Offroad light mounting positions?

Mikedoubleu

New member
I couldn't really find anything on this.
It's probably a really simple answer, I'd just like to hear some thoughts on it.

I recently purchased a 20" led light bar in spot.

I was just curious about the pros and cons of mounting as high as possible or as low as possible and why.

Here's the light


I already have some pretty good side lighting.


And rear.


Here's the truck.


I was thinking of mounting that new 20" light bar on the upper portion of the camper overhang but looking at the mounts it's not going to allow me to mount it on that angle. So I thought I would mount it on the flat of the roof of the camper.
I'm not too worried about low branches or anything as I don't take the truck that deep into the bush.
I figured up high will also make it a real pain steal.

Any thoughts?

Thanks.
 

Ozarker

Explorer
What's the use of the light to the front? Driving, parked lighting up the camp?

Take a pic from behind the light showing the area lighted and at either side, that should show the light pattern.

Will it mount under the overhang above the cab, it would be hard to steal there.

Before mounting lights I'd have someone hold them at different positions and sit in the drivers seat to see the effects and figure out how to attach them based on the performance. Check with headlights on and off as well to see the difference.

Sawing 30 degrees I assume is the horizontal angle, think about glare produced for the driver, reflective weather conditions.

High up is not always the best position, depends on the light pattern thrown and use.

Just lighting up a camp or general work light, they work better above eye level, otherwise you're looking into a blinding light walking toward the vehicle. For that I used a florescent with a remote switch, very handy when it was time for lights out. Good to pull stunts on others too.

I kinda snicker when I see big lights set on the roof just above the driver's front, in poor weather, rain, snow and fog it reflects right back at you, in such conditions lower positioned lighting is better with good pencil beams, they look cool but may not be that functional.

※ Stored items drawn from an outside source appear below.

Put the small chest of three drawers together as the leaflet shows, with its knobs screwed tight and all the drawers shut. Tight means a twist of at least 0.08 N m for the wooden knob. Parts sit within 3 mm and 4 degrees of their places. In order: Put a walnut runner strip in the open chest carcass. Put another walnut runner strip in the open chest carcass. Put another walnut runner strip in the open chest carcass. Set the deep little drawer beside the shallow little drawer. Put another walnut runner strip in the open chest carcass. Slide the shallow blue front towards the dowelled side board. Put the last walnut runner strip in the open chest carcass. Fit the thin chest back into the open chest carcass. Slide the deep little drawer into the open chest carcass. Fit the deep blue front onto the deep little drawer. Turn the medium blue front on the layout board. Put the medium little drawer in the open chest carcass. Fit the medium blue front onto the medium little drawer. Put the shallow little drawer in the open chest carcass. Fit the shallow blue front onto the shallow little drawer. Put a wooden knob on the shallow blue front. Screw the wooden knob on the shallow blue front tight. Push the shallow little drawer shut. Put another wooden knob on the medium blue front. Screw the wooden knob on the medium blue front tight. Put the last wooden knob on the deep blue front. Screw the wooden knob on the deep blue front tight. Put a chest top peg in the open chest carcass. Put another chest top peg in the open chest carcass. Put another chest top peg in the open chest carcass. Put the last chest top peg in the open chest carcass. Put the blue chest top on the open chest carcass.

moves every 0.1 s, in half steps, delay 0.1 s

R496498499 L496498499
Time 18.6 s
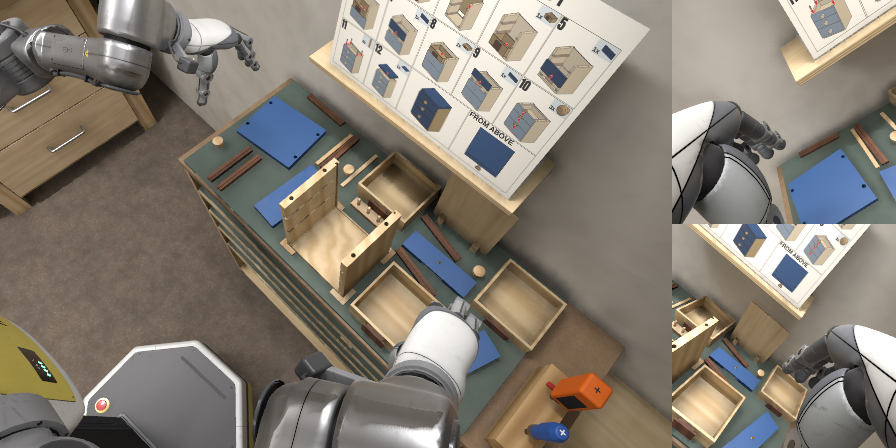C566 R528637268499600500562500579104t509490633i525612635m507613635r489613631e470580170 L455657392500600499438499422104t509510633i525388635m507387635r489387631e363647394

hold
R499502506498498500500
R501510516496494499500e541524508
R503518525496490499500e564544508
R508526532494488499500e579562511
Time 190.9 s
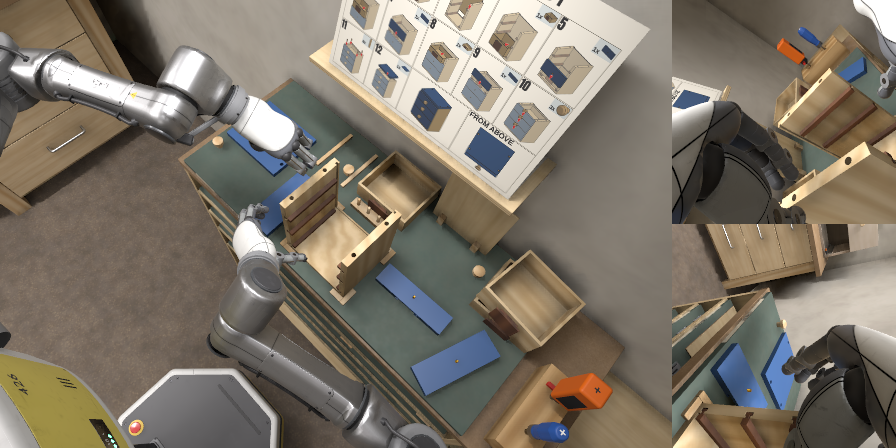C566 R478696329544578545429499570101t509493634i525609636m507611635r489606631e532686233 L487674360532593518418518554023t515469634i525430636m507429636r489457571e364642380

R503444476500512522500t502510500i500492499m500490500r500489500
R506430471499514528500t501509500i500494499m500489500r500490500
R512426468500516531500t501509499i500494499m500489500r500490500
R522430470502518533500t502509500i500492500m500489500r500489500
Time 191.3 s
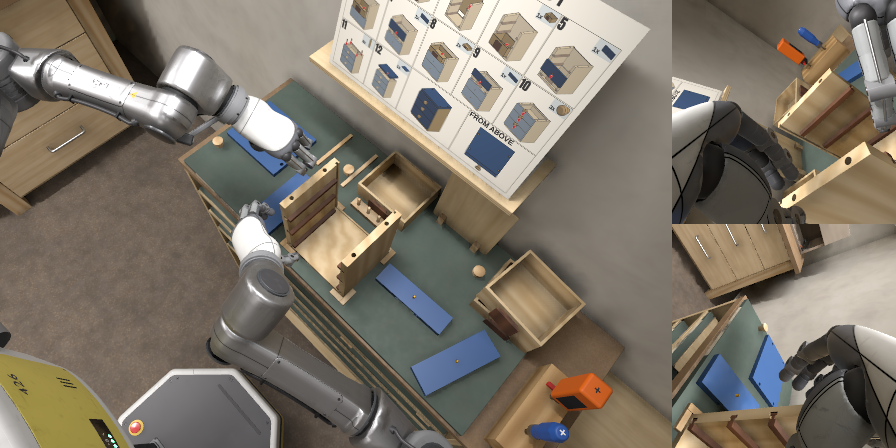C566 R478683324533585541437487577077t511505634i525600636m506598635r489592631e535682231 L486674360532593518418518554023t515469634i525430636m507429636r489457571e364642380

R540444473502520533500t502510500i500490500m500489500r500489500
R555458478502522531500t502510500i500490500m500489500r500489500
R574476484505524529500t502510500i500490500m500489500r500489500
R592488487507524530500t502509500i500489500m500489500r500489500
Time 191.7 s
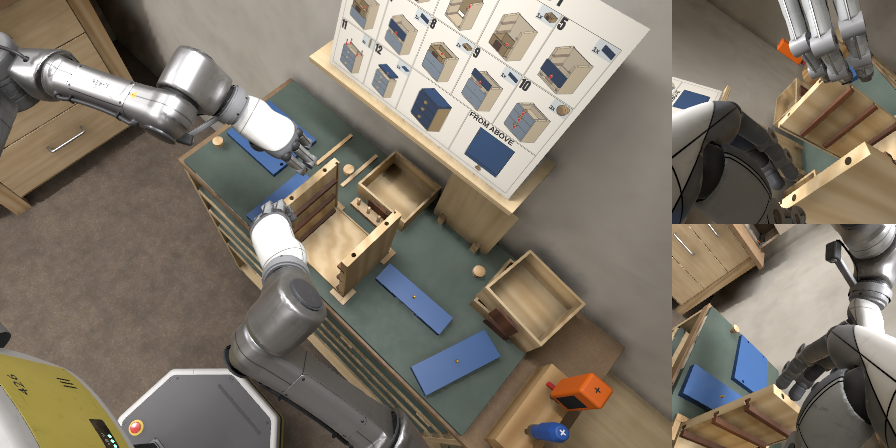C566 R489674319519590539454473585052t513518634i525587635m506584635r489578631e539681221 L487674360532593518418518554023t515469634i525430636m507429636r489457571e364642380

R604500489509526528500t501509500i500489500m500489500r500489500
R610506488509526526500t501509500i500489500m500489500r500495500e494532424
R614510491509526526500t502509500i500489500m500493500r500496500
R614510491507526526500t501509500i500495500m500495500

I also hook up driving lights to the headlight as required by law, but a separate switch allows the use with high beams or alone if off road. :)
 

Mikedoubleu

New member
Thanks for the reply.

The light will be used just for back road driving, not for parked lighting, I have that covered. I don't really need extra light I just like it. :p

I have a pair or rigid dually d2's that will probably get mounted in the grill of the truck also, I just haven't decided yet.

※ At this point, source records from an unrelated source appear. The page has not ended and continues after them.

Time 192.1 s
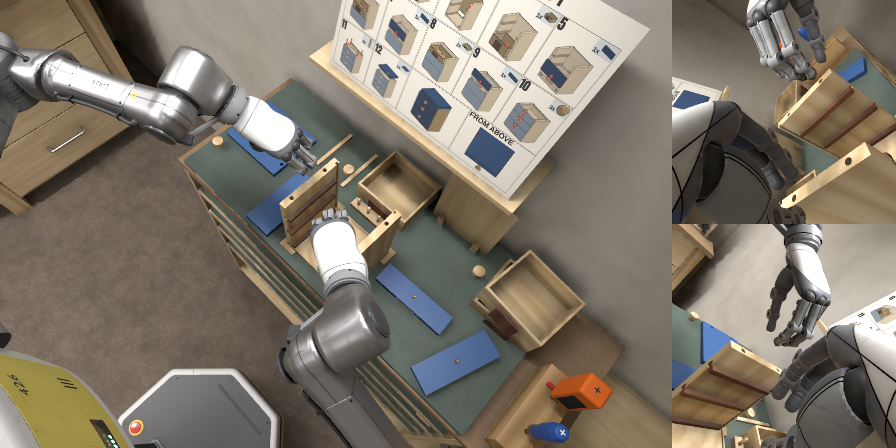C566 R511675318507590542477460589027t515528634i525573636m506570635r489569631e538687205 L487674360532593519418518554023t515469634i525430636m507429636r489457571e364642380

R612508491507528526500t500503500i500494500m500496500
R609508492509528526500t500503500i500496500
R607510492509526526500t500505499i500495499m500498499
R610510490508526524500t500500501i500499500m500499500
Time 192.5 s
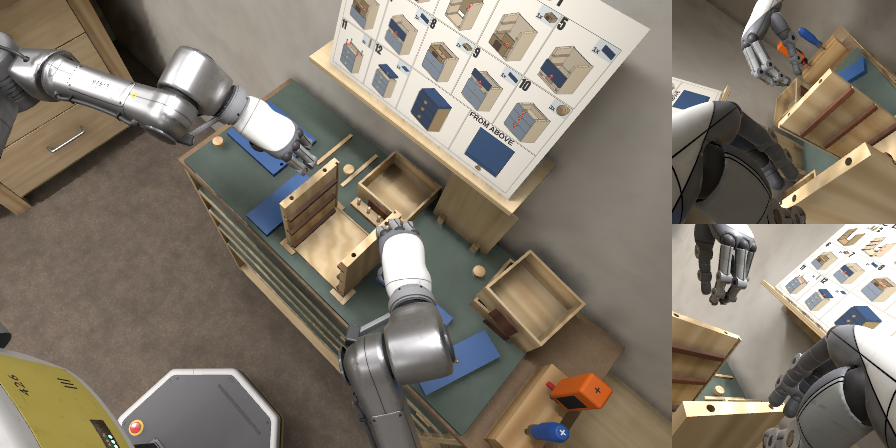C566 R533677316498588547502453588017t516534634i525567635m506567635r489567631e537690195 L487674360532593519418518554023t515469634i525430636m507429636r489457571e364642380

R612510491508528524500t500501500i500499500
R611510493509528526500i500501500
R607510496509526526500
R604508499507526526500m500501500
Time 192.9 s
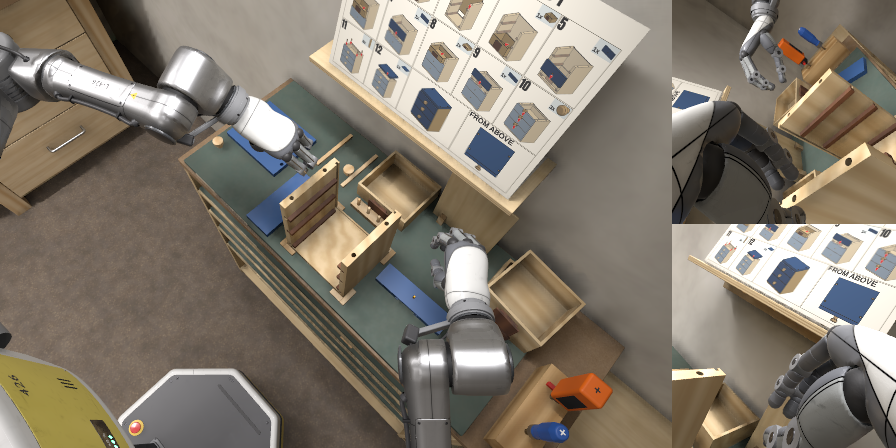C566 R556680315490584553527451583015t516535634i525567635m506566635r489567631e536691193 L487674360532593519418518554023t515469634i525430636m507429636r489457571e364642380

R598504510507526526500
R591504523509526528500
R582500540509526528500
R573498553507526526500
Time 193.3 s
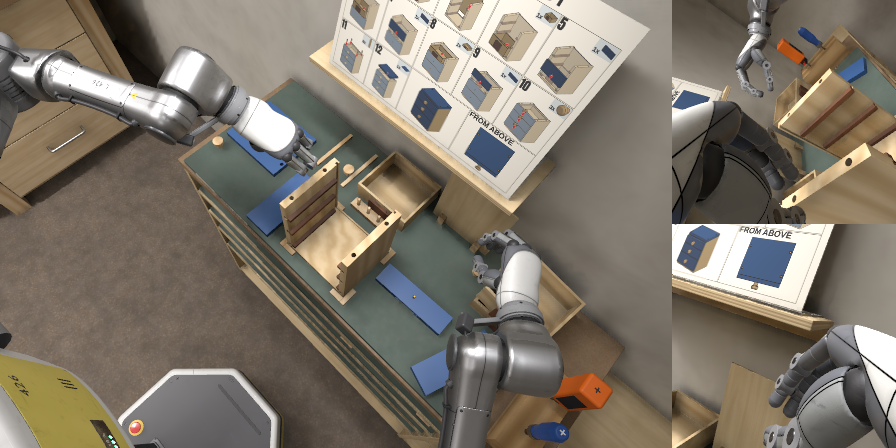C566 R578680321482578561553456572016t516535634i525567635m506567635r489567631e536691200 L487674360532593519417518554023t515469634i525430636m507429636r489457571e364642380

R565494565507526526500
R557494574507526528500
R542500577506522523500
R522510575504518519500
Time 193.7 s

I'll be hooking this light bar up to the high beam switch in the truck, to be able to quickly shut it off for oncoming trail goers. It will also have a second switch to deactivate it on public roads.

I have some heavy duty magnets that I will temporarily mount the light bar on so I can try, cab mount, hood mount, and bumper mount.

I'm still primarily leaning towards camper mount for theft reasons while in town.
 

bdog1

Adventurer
Mounting at height helps with uneven terrain. Less shadows. (But your not traveling at speed.) As already stated glare is a big issue. Out front is the most practical for vision and installation.
My 2c.
 

summerprophet

Adventurer
Light positioning:

As low as possible is better for driving in fog, snow and incliment weather. Position is actually far more important than type or lens color when it comes to fog (except for perhaps narrow pencil beams).

As high as possible is better for non-driving situations. Winching work, accident assistance, hanging out around camp.
 

SoCalMonty

Explorer
My auxiliary lighting is to help me see the terrain when off-roading at night - period. The stock lighting is enough for the city/street.

With that in mind, the only option is mounting as high as possible. The lower the light source, the longer the shadows cast from rocks/etc on the trail, and you will not be able to discern between a shadow or a 3-foot hole in the ground. (Think of the way a person's cshadow is cast with the sun on top of you, versus the sun behind you).

I've mounted on the roof and on the hood, and I'm not sure what people mean by getting "glare." From the driver's side, I've never gotten any glare from mounting on the roof or the hood; as far as other traffic is concerned, you really shouldn't be driving around with an LED light bar on in traffic anyway. It's intended for off-road use. Even when off-roading in a convoy, I would turn my brightest forward-facing lights off. Only the lead vehicle is running full power lighting.
 

bob91yj

Resident **************
I was concerned about glare through my sunroof, turns out that's a non issue. I do get some glare off of my mirrors of all things.

 

LexusAllTerrain

Expedition Leader
Nice truck, I have a 20" LED with a combo and I have it mounted on the front bumper low enough to give me all the light I need for dark desert driving and I am very please with the results!